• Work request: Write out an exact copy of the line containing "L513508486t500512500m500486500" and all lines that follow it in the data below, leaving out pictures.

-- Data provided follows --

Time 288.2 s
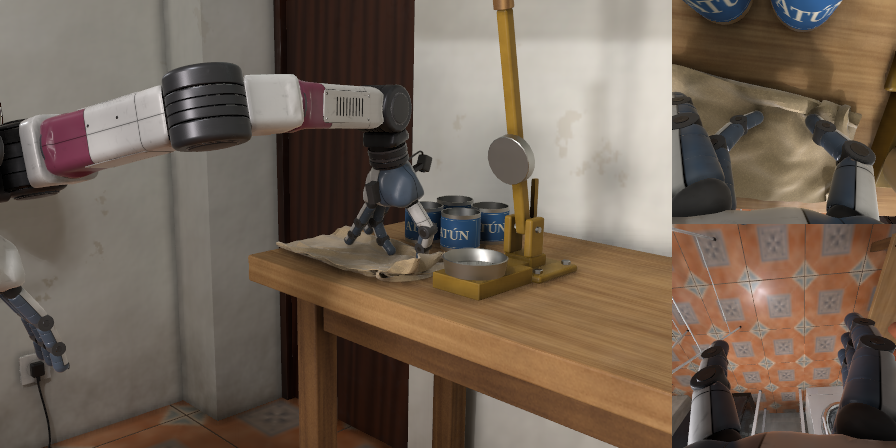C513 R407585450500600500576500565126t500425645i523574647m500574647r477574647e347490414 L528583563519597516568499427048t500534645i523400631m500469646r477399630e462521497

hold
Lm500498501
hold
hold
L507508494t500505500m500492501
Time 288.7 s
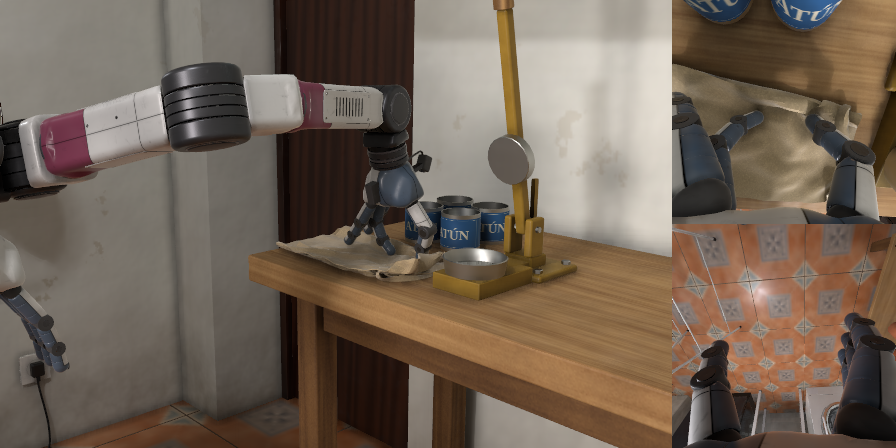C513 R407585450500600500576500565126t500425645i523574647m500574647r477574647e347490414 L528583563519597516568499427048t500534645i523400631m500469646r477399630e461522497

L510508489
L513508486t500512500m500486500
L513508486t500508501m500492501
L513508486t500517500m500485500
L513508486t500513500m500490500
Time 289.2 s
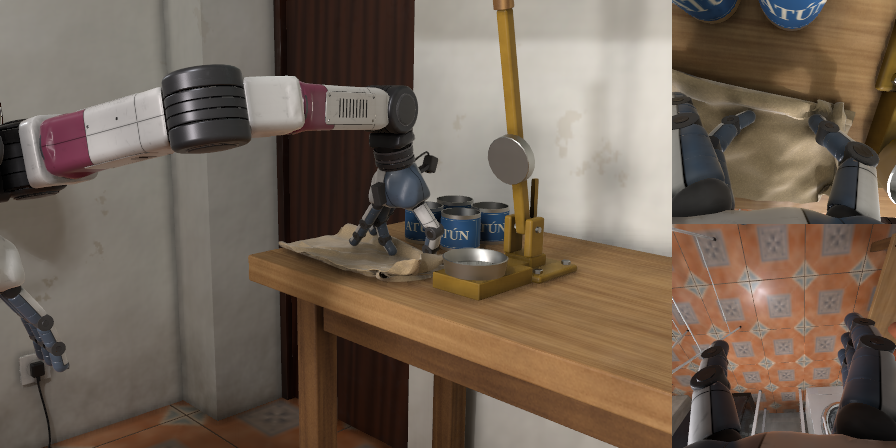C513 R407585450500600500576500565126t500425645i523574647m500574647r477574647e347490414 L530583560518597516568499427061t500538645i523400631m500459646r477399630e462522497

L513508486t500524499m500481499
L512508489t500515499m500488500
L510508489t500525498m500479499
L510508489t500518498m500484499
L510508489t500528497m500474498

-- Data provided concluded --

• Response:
L513508486t500512500m500486500
L513508486t500508501m500492501
L513508486t500517500m500485500
L513508486t500513500m500490500
Time 289.2 s
C513 R407585450500600500576500565126t500425645i523574647m500574647r477574647e347490414 L530583560518597516568499427061t500538645i523400631m500459646r477399630e462522497

L513508486t500524499m500481499
L512508489t500515499m500488500
L510508489t500525498m500479499
L510508489t500518498m500484499
L510508489t500528497m500474498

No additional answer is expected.